Пожалуй, никто так не содействовал осмыслению процесса интернализации, освоения групповых норм и стандартов, как американский социальный психолог Джордж Герберт Мид. Прежде всего он ввел основные понятия для описания процесса получения важнейших навыков социальной жизни, и с тех пор эти понятия широко используются в социологии. Самыми известными среди них являются понятия “I” (“Я”) и “Me” (“Меня”, “Мне”), отражающие двойственность личности, как бы разделейность ее на две части: внешнюю (точнее, ту, которая, как кажется человеку, привносится извне, из общества, его окружающего, в виде требований и образцов поведения) часть личности, т.е. “Me”; другая же часть, “I” — это внутренний стержень личности, с позиций которого рассматриваются, оцениваются, накапливаются и окончательно оформляются внешние социальные требования и ожидания.
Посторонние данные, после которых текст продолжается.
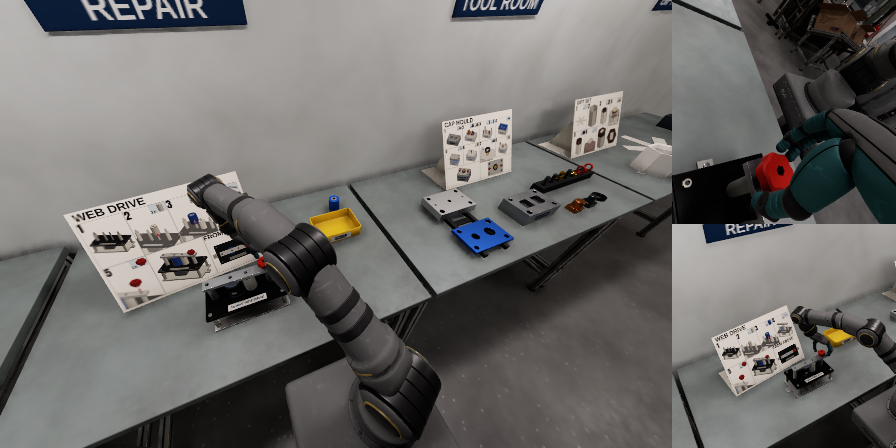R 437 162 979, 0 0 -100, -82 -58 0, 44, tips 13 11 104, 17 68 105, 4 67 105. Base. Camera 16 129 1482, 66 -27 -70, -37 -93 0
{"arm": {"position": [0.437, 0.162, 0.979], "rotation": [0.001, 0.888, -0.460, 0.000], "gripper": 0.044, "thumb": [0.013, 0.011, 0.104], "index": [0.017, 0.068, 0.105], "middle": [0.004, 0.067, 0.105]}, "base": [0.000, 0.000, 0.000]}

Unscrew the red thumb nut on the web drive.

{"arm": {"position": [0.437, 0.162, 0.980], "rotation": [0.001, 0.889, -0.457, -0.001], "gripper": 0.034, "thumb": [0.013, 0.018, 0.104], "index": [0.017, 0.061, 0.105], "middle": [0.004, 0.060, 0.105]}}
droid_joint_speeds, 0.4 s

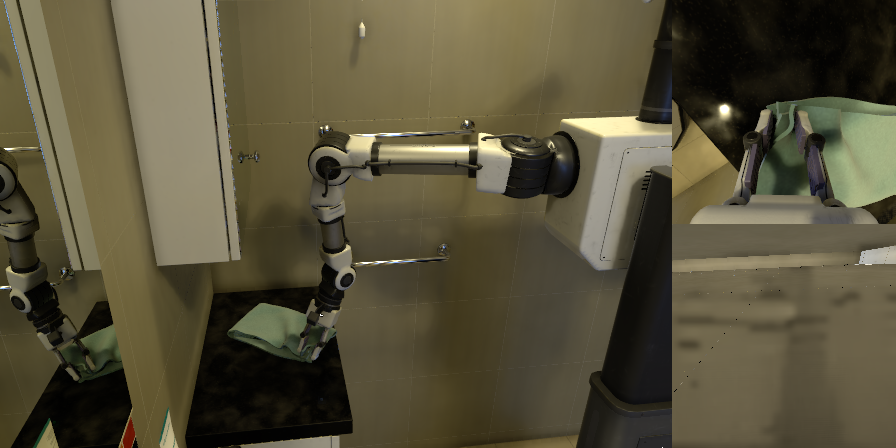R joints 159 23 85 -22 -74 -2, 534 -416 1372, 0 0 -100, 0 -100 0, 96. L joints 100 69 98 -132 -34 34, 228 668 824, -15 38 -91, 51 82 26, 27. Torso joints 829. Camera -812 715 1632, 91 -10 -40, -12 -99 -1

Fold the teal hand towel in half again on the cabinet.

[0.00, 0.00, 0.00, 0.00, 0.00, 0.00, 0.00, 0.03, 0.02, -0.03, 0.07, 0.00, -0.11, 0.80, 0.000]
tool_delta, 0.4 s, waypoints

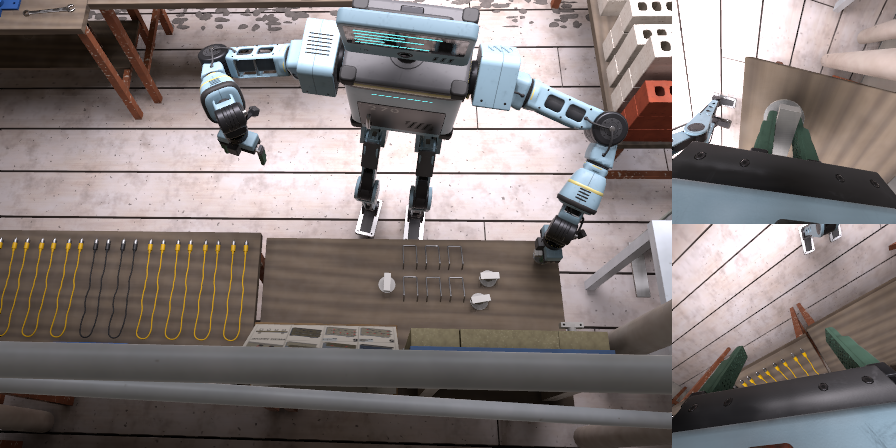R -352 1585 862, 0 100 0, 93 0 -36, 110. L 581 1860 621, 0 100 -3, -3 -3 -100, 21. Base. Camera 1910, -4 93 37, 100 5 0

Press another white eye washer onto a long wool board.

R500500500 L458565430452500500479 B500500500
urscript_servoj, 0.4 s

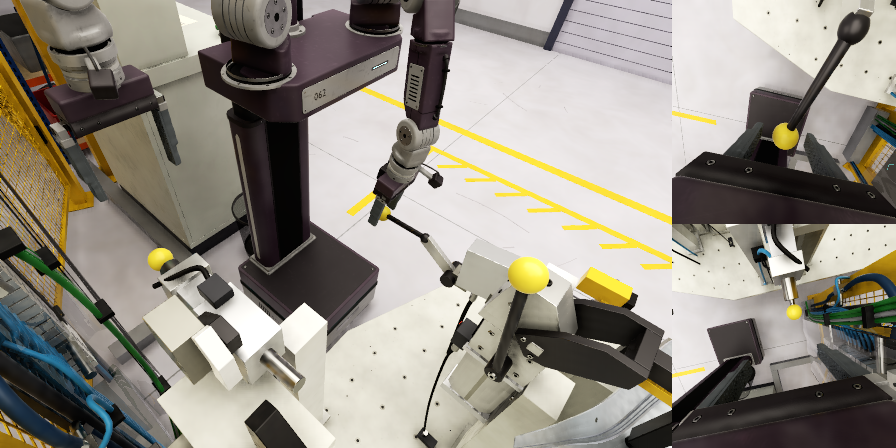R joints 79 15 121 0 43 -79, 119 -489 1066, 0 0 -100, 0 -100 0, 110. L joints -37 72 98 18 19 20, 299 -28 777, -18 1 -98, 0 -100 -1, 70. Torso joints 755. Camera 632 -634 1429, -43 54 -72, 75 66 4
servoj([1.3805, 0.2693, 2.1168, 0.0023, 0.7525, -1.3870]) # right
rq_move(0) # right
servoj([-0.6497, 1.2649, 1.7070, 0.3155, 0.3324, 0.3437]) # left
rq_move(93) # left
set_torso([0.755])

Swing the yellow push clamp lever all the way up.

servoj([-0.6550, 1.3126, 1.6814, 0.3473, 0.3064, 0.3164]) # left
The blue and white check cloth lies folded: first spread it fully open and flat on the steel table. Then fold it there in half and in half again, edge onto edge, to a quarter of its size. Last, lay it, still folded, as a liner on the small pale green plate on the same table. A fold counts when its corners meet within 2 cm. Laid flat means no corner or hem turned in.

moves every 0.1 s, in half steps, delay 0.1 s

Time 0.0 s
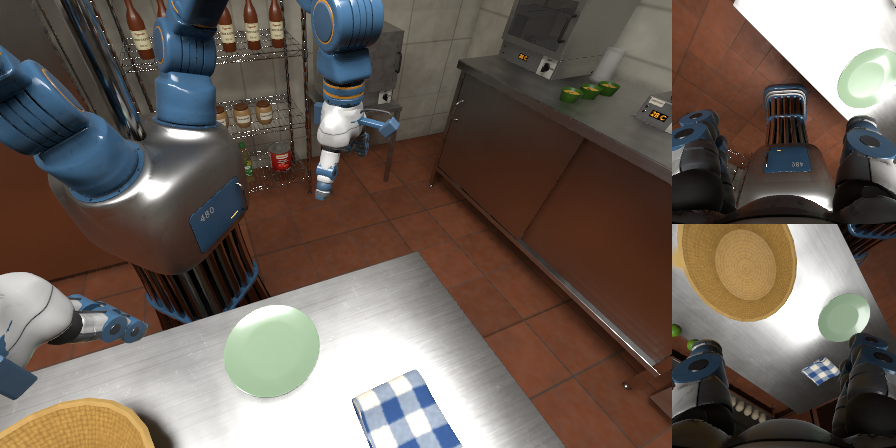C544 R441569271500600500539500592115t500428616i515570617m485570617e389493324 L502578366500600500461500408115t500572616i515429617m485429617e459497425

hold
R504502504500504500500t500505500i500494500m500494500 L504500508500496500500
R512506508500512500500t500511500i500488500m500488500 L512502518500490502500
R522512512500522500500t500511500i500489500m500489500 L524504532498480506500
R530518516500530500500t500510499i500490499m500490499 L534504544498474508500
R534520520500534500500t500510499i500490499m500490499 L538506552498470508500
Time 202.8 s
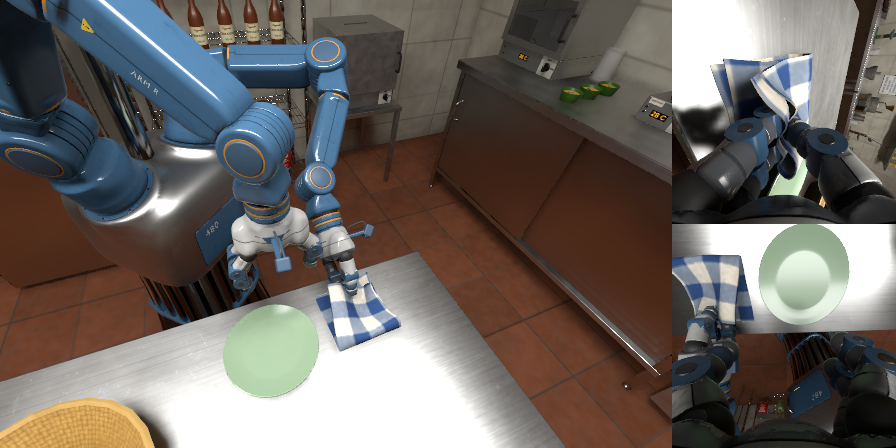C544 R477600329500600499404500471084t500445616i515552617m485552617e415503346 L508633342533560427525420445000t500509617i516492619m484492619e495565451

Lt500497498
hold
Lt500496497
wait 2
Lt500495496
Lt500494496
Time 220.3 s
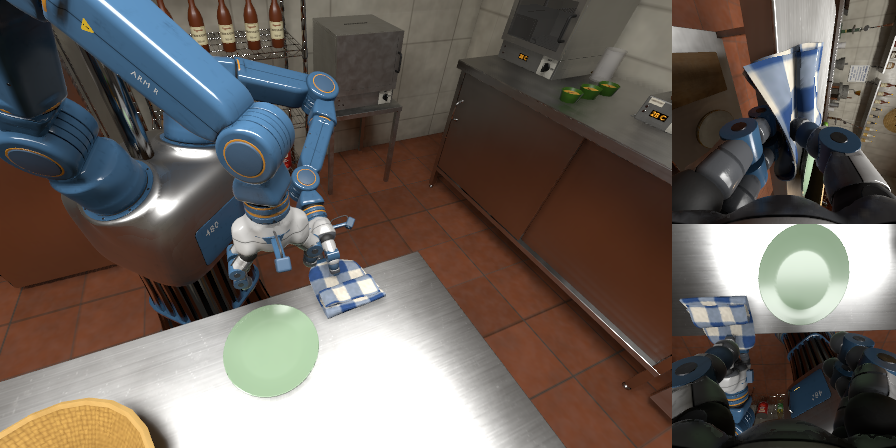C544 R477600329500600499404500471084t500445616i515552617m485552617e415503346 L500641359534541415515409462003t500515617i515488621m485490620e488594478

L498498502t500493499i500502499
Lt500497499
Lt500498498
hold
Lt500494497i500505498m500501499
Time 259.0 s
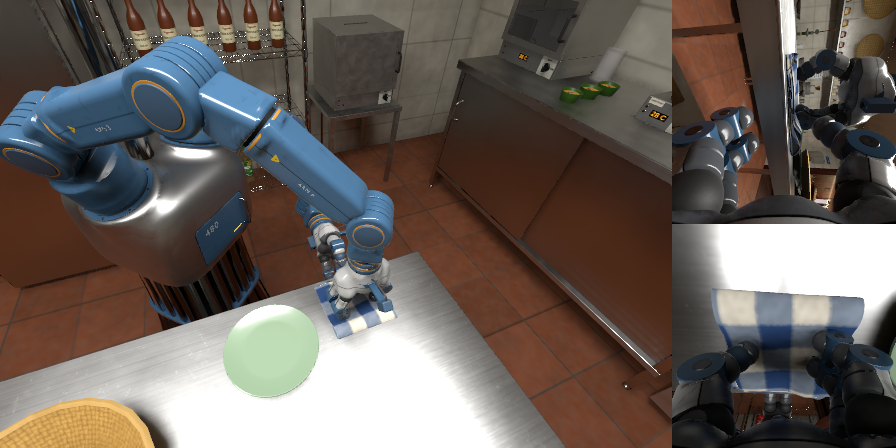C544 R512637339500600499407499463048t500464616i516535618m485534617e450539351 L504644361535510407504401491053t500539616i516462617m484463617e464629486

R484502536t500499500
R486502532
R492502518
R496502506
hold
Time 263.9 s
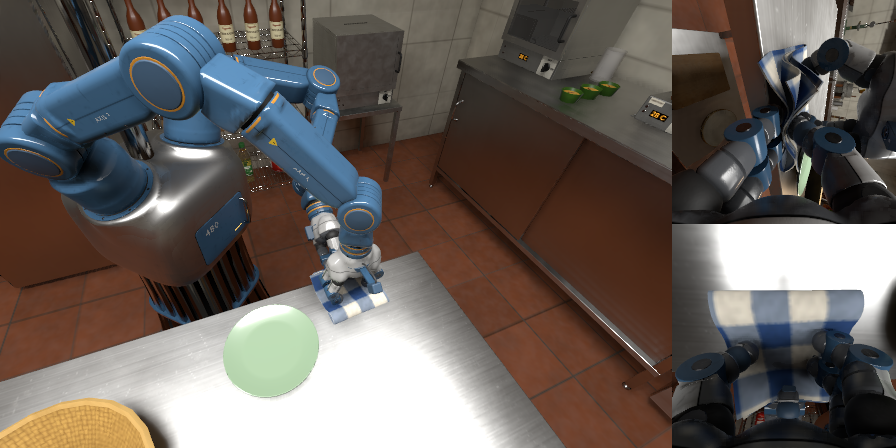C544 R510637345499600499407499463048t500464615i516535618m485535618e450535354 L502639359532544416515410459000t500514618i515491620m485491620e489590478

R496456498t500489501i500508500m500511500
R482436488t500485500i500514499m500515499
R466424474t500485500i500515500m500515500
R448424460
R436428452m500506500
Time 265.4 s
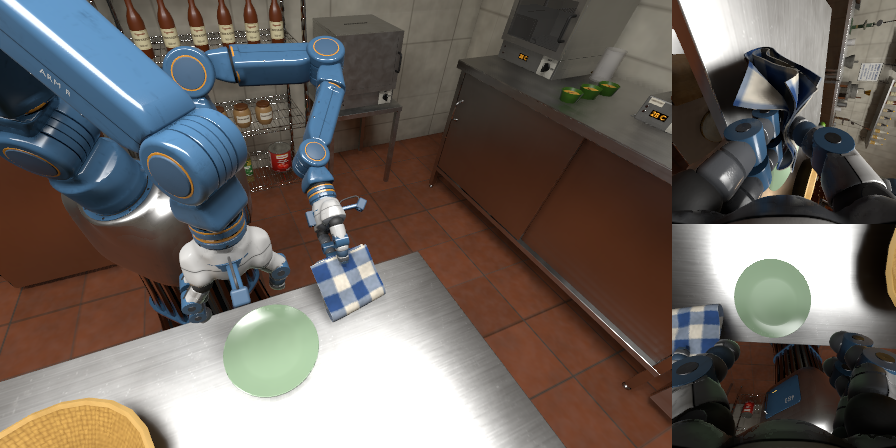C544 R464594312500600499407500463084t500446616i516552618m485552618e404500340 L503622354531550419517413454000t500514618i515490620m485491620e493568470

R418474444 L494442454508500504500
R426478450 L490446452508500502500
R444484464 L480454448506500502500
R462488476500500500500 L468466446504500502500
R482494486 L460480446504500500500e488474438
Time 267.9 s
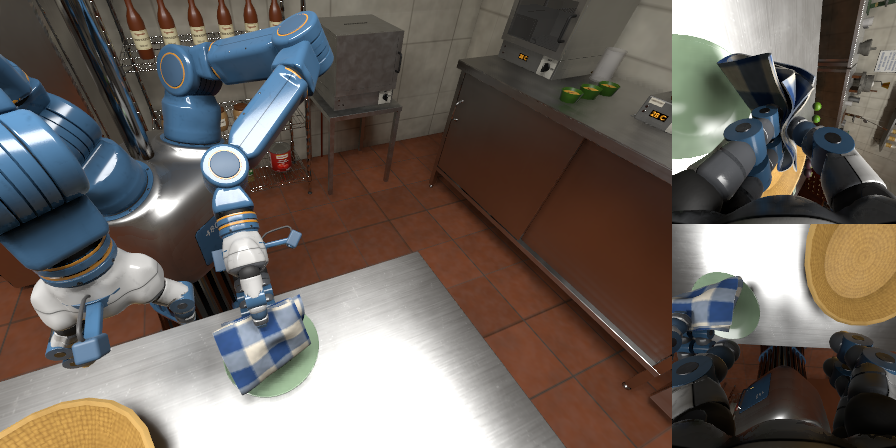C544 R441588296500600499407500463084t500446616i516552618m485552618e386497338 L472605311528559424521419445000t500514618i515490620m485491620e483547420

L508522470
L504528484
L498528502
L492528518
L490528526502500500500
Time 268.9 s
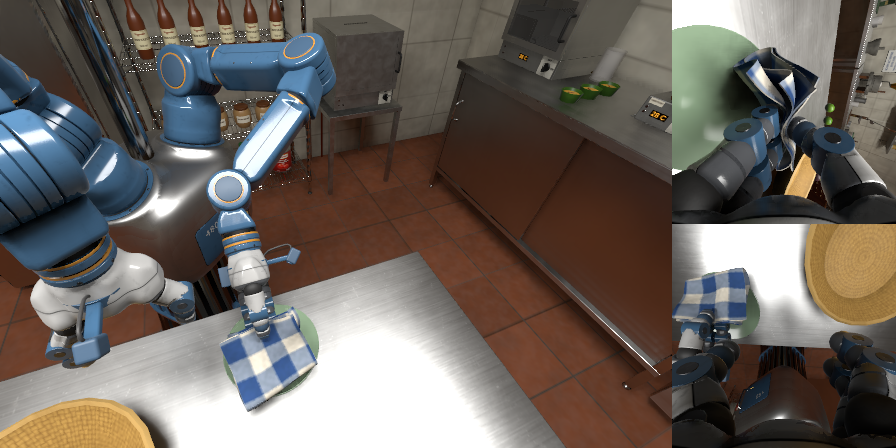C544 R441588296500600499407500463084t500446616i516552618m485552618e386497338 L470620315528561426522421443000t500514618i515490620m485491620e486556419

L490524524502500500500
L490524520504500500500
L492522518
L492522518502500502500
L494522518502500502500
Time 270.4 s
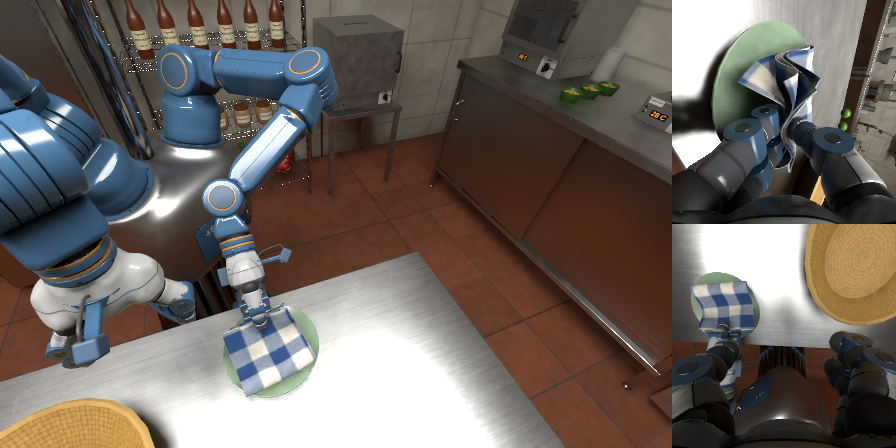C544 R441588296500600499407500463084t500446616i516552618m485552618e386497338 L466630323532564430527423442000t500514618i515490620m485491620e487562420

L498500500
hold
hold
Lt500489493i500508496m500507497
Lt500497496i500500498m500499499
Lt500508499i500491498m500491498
Роль, которую играет группа в формировании личности, проявляется посредством “Me”. Дети знают, что за ними наблюдают, их оценивают, наказывают, заставляют вести себя определенным образом, наставляют на путь истинный, если они выбиваются из колеи. Этот опыт откладывается в личности растущего ребенка, концентрируясь в образе тех ожиданий, которые предъявляют к нему (или к ней) другие. Они — другие — видимо, имеют какое-то средство для того, чтобы различать правильное и неправильное поведение. Они поощряют правильное поведение и наказывают неправильное как отклонение от нормы. Воспоминания о поощряемых и наказуемых действиях постепенно смешиваются в неосознанное понимание правила — что ожидают и чего не ждут — внутри “Me”, которое является не чем иным, как образом личности, сложившимся об этом человеке как личности у других. Более того, “другие” — это не любые и не случайно попавшие в его окружение. Из множества людей, с которыми ребенок вступает в контакты, он как личность выбирает лишь некоторых, значимых других, а именно тех, чьи оценки и реакции значат для него гораздо больше, чем оценки кого бы то ни было, их оценки более устойчивы, постоянны и воспринимаются острее, а потому они и более эффективны.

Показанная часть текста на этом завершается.